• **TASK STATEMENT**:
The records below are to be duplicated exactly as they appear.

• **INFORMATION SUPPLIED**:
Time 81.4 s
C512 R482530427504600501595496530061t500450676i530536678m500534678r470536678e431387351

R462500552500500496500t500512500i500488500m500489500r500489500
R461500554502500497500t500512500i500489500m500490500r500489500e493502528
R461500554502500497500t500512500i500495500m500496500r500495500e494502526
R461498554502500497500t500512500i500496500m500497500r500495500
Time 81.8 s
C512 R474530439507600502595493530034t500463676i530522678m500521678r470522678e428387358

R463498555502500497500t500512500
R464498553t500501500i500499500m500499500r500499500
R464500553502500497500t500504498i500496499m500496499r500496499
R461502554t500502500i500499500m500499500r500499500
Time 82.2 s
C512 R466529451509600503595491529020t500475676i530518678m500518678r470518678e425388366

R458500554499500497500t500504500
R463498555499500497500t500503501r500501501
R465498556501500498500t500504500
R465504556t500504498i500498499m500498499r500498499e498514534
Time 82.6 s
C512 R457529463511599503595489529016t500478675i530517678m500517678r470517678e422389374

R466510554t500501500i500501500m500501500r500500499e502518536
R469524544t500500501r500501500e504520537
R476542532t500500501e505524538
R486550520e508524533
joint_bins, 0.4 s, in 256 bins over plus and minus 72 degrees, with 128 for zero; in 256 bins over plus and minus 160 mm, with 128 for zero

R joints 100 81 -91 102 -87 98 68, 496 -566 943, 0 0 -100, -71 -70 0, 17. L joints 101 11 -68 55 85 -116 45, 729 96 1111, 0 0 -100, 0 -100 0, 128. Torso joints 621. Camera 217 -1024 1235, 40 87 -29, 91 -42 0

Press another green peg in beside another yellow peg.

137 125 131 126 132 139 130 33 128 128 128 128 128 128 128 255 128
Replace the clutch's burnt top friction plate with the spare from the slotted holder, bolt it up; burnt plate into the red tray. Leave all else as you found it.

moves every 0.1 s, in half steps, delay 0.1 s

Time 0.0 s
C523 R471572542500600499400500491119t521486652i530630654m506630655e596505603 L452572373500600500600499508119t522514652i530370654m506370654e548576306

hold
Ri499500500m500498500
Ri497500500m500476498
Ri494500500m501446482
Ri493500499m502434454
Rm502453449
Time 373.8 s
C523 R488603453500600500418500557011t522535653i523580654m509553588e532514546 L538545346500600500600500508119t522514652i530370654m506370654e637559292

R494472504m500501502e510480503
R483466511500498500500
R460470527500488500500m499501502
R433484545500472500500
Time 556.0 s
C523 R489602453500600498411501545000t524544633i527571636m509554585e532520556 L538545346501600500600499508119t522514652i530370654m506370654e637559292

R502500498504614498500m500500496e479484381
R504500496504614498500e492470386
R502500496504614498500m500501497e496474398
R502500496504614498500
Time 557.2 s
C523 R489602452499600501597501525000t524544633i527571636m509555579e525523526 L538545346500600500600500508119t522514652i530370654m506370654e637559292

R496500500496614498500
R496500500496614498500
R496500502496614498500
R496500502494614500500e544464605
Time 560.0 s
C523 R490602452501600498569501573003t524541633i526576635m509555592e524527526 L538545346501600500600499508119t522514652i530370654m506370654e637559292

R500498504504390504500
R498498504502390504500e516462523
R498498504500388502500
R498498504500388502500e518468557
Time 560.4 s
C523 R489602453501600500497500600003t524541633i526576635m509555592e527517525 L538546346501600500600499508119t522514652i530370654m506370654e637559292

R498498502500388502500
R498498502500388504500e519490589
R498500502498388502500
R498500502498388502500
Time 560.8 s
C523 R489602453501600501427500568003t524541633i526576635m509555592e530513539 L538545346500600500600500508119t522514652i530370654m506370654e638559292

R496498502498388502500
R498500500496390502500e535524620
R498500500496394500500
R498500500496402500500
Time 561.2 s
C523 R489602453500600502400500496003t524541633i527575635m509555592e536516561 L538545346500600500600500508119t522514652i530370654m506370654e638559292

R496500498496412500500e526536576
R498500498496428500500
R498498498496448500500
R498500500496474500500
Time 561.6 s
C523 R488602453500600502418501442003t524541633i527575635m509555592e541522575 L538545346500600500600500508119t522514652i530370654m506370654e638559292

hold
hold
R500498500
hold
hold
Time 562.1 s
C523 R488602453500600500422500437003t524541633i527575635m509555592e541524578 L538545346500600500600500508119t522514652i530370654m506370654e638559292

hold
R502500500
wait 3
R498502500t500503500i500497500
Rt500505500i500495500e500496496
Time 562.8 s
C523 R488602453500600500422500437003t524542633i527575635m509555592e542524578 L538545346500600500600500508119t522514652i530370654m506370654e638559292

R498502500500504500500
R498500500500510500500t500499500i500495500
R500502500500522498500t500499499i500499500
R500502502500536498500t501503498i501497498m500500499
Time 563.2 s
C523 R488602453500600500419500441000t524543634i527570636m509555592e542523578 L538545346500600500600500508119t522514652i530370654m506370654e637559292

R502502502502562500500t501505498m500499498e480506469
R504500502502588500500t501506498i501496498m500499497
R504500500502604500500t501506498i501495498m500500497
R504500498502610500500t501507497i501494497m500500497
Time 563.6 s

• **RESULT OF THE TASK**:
Time 81.4 s
C512 R482530427504600501595496530061t500450676i530536678m500534678r470536678e431387351

R462500552500500496500t500512500i500488500m500489500r500489500
R461500554502500497500t500512500i500489500m500490500r500489500e493502528
R461500554502500497500t500512500i500495500m500496500r500495500e494502526
R461498554502500497500t500512500i500496500m500497500r500495500
Time 81.8 s
C512 R474530439507600502595493530034t500463676i530522678m500521678r470522678e428387358

R463498555502500497500t500512500
R464498553t500501500i500499500m500499500r500499500
R464500553502500497500t500504498i500496499m500496499r500496499
R461502554t500502500i500499500m500499500r500499500
Time 82.2 s
C512 R466529451509600503595491529020t500475676i530518678m500518678r470518678e425388366

R458500554499500497500t500504500
R463498555499500497500t500503501r500501501
R465498556501500498500t500504500
R465504556t500504498i500498499m500498499r500498499e498514534
Time 82.6 s
C512 R457529463511599503595489529016t500478675i530517678m500517678r470517678e422389374

R466510554t500501500i500501500m500501500r500500499e502518536
R469524544t500500501r500501500e504520537
R476542532t500500501e505524538
R486550520e508524533
joint_bins, 0.4 s, in 256 bins over plus and minus 72 degrees, with 128 for zero; in 256 bins over plus and minus 160 mm, with 128 for zero

R joints 100 81 -91 102 -87 98 68, 496 -566 943, 0 0 -100, -71 -70 0, 17. L joints 101 11 -68 55 85 -116 45, 729 96 1111, 0 0 -100, 0 -100 0, 128. Torso joints 621. Camera 217 -1024 1235, 40 87 -29, 91 -42 0

Press another green peg in beside another yellow peg.

137 125 131 126 132 139 130 33 128 128 128 128 128 128 128 255 128
Replace the clutch's burnt top friction plate with the spare from the slotted holder, bolt it up; burnt plate into the red tray. Leave all else as you found it.

moves every 0.1 s, in half steps, delay 0.1 s

Time 0.0 s
C523 R471572542500600499400500491119t521486652i530630654m506630655e596505603 L452572373500600500600499508119t522514652i530370654m506370654e548576306

hold
Ri499500500m500498500
Ri497500500m500476498
Ri494500500m501446482
Ri493500499m502434454
Rm502453449
Time 373.8 s
C523 R488603453500600500418500557011t522535653i523580654m509553588e532514546 L538545346500600500600500508119t522514652i530370654m506370654e637559292

R494472504m500501502e510480503
R483466511500498500500
R460470527500488500500m499501502
R433484545500472500500
Time 556.0 s
C523 R489602453500600498411501545000t524544633i527571636m509554585e532520556 L538545346501600500600499508119t522514652i530370654m506370654e637559292

R502500498504614498500m500500496e479484381
R504500496504614498500e492470386
R502500496504614498500m500501497e496474398
R502500496504614498500
Time 557.2 s
C523 R489602452499600501597501525000t524544633i527571636m509555579e525523526 L538545346500600500600500508119t522514652i530370654m506370654e637559292

R496500500496614498500
R496500500496614498500
R496500502496614498500
R496500502494614500500e544464605
Time 560.0 s
C523 R490602452501600498569501573003t524541633i526576635m509555592e524527526 L538545346501600500600499508119t522514652i530370654m506370654e637559292

R500498504504390504500
R498498504502390504500e516462523
R498498504500388502500
R498498504500388502500e518468557
Time 560.4 s
C523 R489602453501600500497500600003t524541633i526576635m509555592e527517525 L538546346501600500600499508119t522514652i530370654m506370654e637559292

R498498502500388502500
R498498502500388504500e519490589
R498500502498388502500
R498500502498388502500
Time 560.8 s
C523 R489602453501600501427500568003t524541633i526576635m509555592e530513539 L538545346500600500600500508119t522514652i530370654m506370654e638559292

R496498502498388502500
R498500500496390502500e535524620
R498500500496394500500
R498500500496402500500
Time 561.2 s
C523 R489602453500600502400500496003t524541633i527575635m509555592e536516561 L538545346500600500600500508119t522514652i530370654m506370654e638559292

R496500498496412500500e526536576
R498500498496428500500
R498498498496448500500
R498500500496474500500
Time 561.6 s
C523 R488602453500600502418501442003t524541633i527575635m509555592e541522575 L538545346500600500600500508119t522514652i530370654m506370654e638559292

hold
hold
R500498500
hold
hold
Time 562.1 s
C523 R488602453500600500422500437003t524541633i527575635m509555592e541524578 L538545346500600500600500508119t522514652i530370654m506370654e638559292

hold
R502500500
wait 3
R498502500t500503500i500497500
Rt500505500i500495500e500496496
Time 562.8 s
C523 R488602453500600500422500437003t524542633i527575635m509555592e542524578 L538545346500600500600500508119t522514652i530370654m506370654e638559292

R498502500500504500500
R498500500500510500500t500499500i500495500
R500502500500522498500t500499499i500499500
R500502502500536498500t501503498i501497498m500500499
Time 563.2 s
C523 R488602453500600500419500441000t524543634i527570636m509555592e542523578 L538545346500600500600500508119t522514652i530370654m506370654e637559292

R502502502502562500500t501505498m500499498e480506469
R504500502502588500500t501506498i501496498m500499497
R504500500502604500500t501506498i501495498m500500497
R504500498502610500500t501507497i501494497m500500497
Time 563.6 s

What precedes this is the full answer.